Nancy and Christine said I couldn't go abseiling.  I really thought it was where you got to jump off the mountain in a neoprene suit with wings (you look like a bat) but on further research it's just another word for rappelling.  Either way they wouldn't let me do it but had to have a picture.
Now you can see why it's called Table Mountain.
Loved this sign we found on the top of Table Mountain.  If you read all of Psalms 104, it is a beautiful poem to the signs of our God in nature.  So appropriate for the wonders we saw all that week.

Sunday, January 12, 2014

A very late Merry Christmas and Happy New Year to everyone!  Time slips by and it's already the second week of January.  My first Zambian Christmas was wonderful.  The eve of Christmas Eve we had dessert, exchanged gifts and sang carols with our fellow missionaries. I even pulled out the viola.

Spent the majority of Christmas day at church. Singing worship songs, kids performing Christmas story and songs, special music, challenging sermon, carols (viola and all), Father Christmas visit and dinner. Very sorry I didn't get pictures. Father Christmas and his wife came all the way from Botswana!

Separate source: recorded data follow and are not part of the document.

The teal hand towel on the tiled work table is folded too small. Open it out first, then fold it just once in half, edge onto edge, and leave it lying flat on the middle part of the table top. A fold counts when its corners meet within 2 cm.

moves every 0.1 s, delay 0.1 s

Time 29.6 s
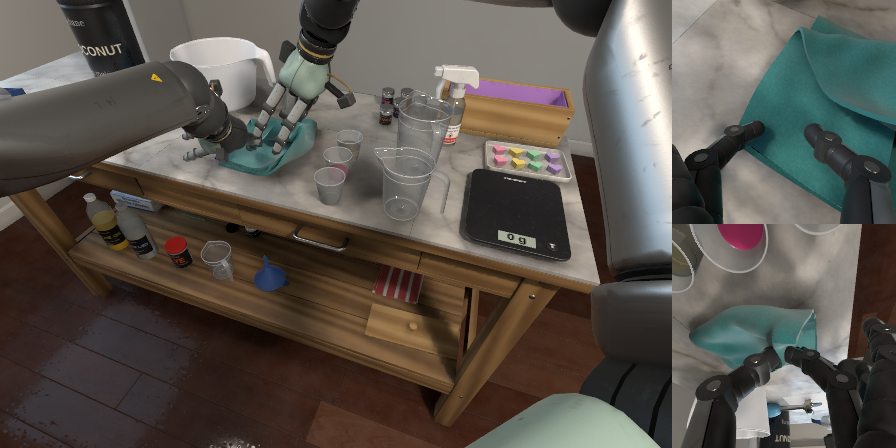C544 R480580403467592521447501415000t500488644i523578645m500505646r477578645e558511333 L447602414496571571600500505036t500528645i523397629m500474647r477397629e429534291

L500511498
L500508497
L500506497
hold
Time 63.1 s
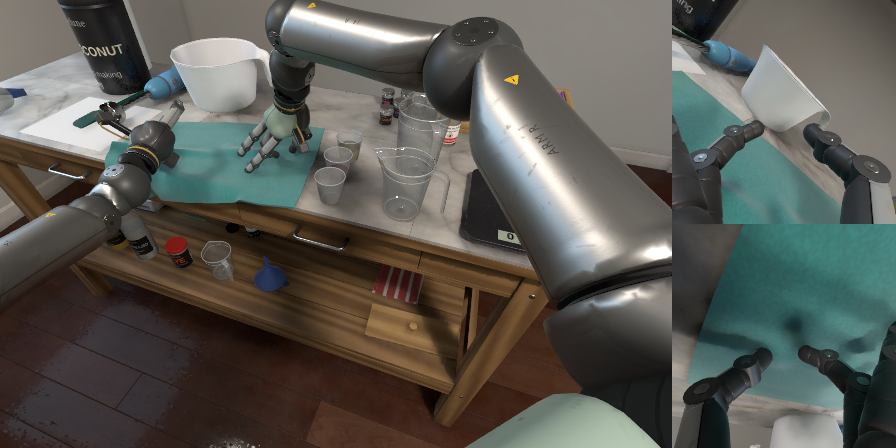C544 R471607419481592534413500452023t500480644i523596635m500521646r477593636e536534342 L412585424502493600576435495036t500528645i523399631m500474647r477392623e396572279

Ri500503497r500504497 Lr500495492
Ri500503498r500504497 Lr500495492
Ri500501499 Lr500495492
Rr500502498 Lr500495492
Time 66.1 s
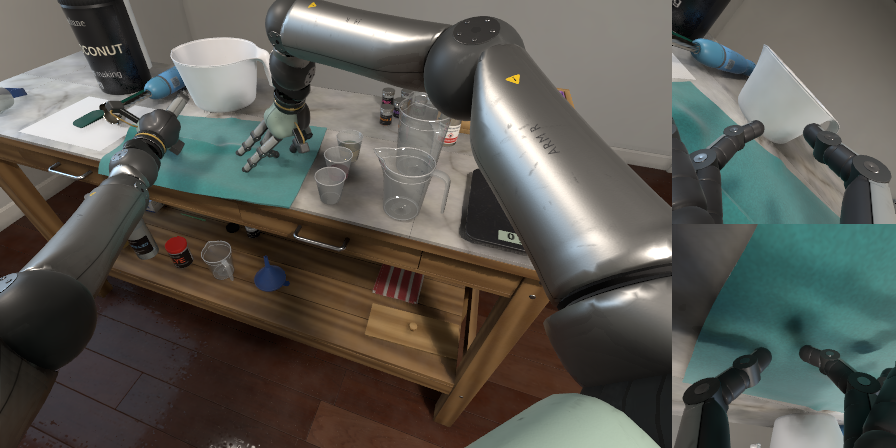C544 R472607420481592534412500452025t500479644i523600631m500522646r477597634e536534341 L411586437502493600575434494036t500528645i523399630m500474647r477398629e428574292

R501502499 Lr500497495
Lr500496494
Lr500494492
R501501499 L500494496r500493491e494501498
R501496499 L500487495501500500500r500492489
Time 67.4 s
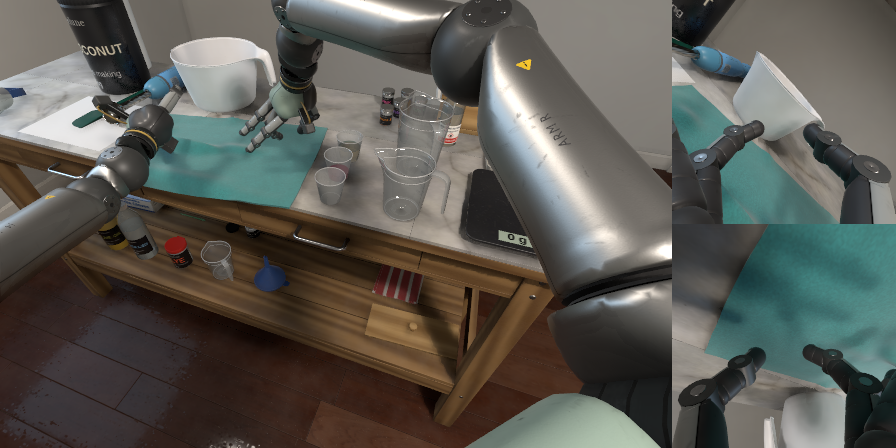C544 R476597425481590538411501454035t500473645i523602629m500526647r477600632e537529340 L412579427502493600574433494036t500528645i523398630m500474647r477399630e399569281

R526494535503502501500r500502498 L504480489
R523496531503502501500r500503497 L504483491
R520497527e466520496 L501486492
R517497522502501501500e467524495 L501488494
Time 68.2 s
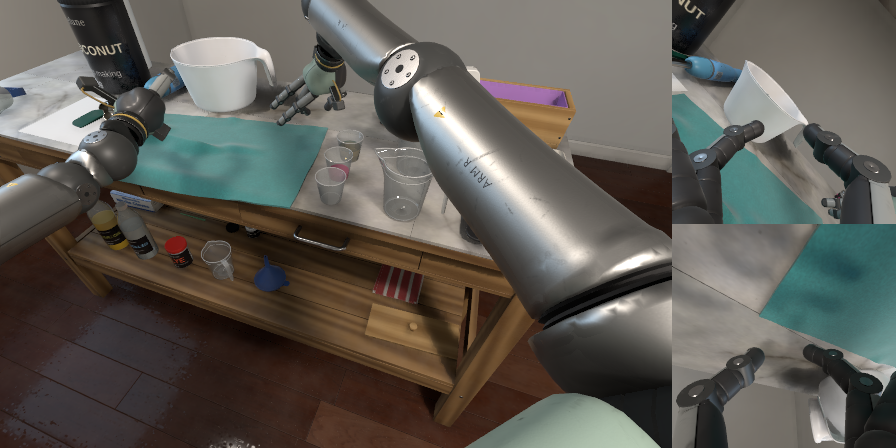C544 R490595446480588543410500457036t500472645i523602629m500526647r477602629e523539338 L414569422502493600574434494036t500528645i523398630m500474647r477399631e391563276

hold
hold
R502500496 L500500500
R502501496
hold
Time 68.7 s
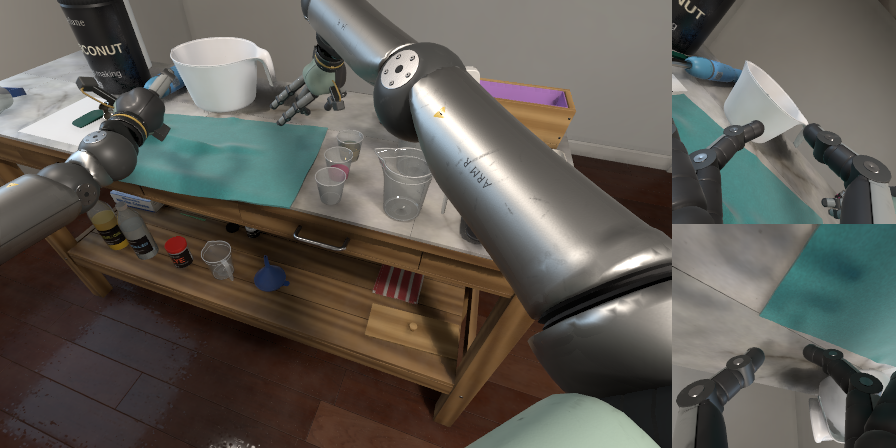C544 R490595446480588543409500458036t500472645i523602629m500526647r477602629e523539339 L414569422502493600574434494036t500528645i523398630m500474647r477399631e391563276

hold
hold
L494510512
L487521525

Not sure too many Americans would spend 9 am to 3 pm at church on Christmas day, but I had a wonderful time.  They really made me feel like family.  Looks like I'll be joining the worship team weekly with my viola aka "violin."  Then I had a lovely dinner (always eating this time of year) with the McMillens and Christine with a time of prayer and reading the Luke's Christmas story from the Message.  

Before we set off for South Africa, I had an  exciting day at Liteta. This very dull looking picture has an intense story. In the middle is a broken piece of a sewing needle. The other instruments are what I used to get it out of a woman's wrist. It got there while she was washing her clothes. On xray the one end looked close to the surface and at the entrance on her wrist there was a small whitehead. Choices were sending her to a hospital an hour away or trying myself. I wish the lidocaine numbing medicine would have worked a little better but after 2 hours and the patient holding a light for me 1/2 the time, we had success! In the middle of it she told me she would give me a chicken if I got it out. By the end she said I needed to come to her home and she would give me a goat! I think I at least owe her a chicken pie lunch. She was incredible enduring the pain. We had a big hug at the end.